Nonbilious vomiting (NBV) occurring shortly after feeding is commonly observed in first trimester infants. Infantile hypertrophic pyloric stenosis (IHPS) is the most important surgical condition associated with projectile NBV. It occurs between 3 and 12 weeks of age. The diagnosis of IHPS is confirmed with high efficacy by ultrasound investigation. Acid-base analysis (ABA) adds important information regarding the presence of metabolic alkalosis and dehydration. According to Henderson-Hasselbalch, bicarbonate ( HCO 3 − ) and carbon dioxide partial pressure (pCO₂) are basic parameters used to characterize the acid-base status. Bicarbonate is considered the gold standard for estimating the degree of alkalemia, and pCO₂ is of major interest regarding the respiratory situation. Only a small minority of existing studies have focused on the role of pCO₂ in nonbilious vomiting.
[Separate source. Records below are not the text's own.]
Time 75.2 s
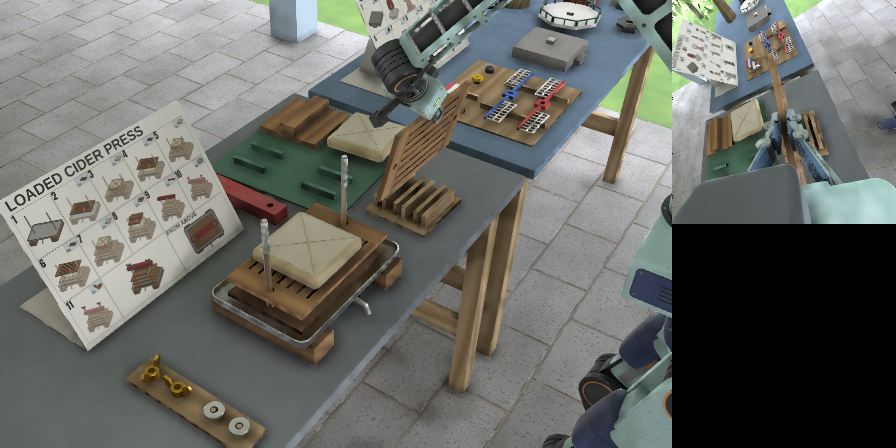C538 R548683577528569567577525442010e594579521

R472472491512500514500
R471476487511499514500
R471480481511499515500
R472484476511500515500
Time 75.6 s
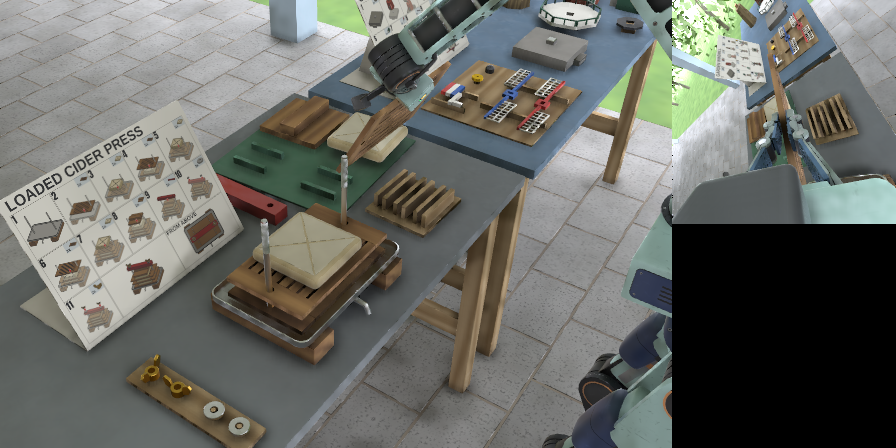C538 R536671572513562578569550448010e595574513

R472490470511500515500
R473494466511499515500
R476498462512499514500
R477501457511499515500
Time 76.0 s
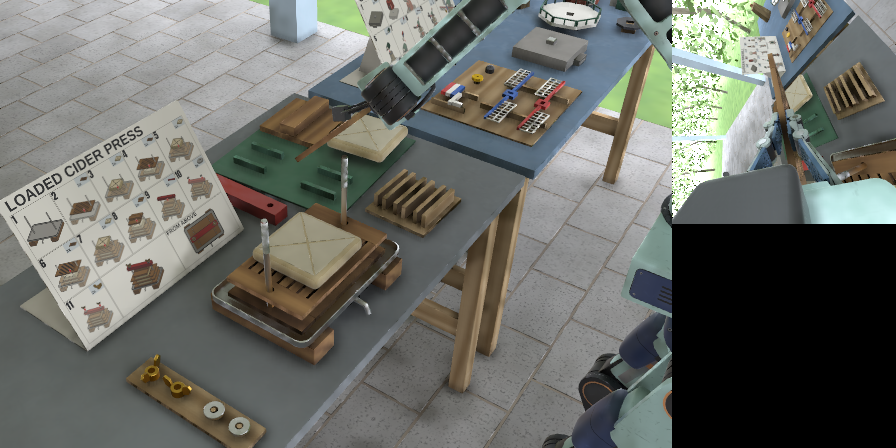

In contrast, base excess (BE) is a derived parameter. Previously, it has been hypothesized that the estimation of BE might be superior to that of bicarbonate [1]. Herein, we present an investigation that focuses on the role of BE in infants with NBV and/or IHPS, and we characterize a new subgroup with negative BE.

Between January 2014 and December 2017, we collected data from 80 infants younger than 100 days admitted to the Department of Pediatric Surgery, Ruhr-University of Bochum, St. Marie’s Hospital Witten, with NBV under the suspicion of IHPS. Ultrasound examination and standard ABA were performed for all the patients at admission. Lactate was estimated in 73 of the 80 patients. Each infant received a gastric tube. IHPS was confirmed at surgery in 65 infants (no negative pyloric exploration, one failed diagnosis), and 15 infants had nonsurgical diseases (gastroesophageal reflux [GER], 10; infection 5). A blood gas analyzer (GEM Premier 4000^®-Device, Instrumentation Laboratory, Lexington, MA, USA) was used to measure pH, pCO₂, sodium, lactate and hematocrit. For this study, we primarily focused on the actual BE, defined as the concentration of titratable base when the whole blood is titrated under standard conditions (pH 7.40; pCO₂ 40 mmHg; temperature 37°C). We used the term “base deficit” interchangeably with a negative BE. The degree of dehydration was calculated as the difference between the final weight at discharge and the initial weight divided by the final weight × 100. For the interquartile range (IQR), we used the 1^st and 3^rd quartiles.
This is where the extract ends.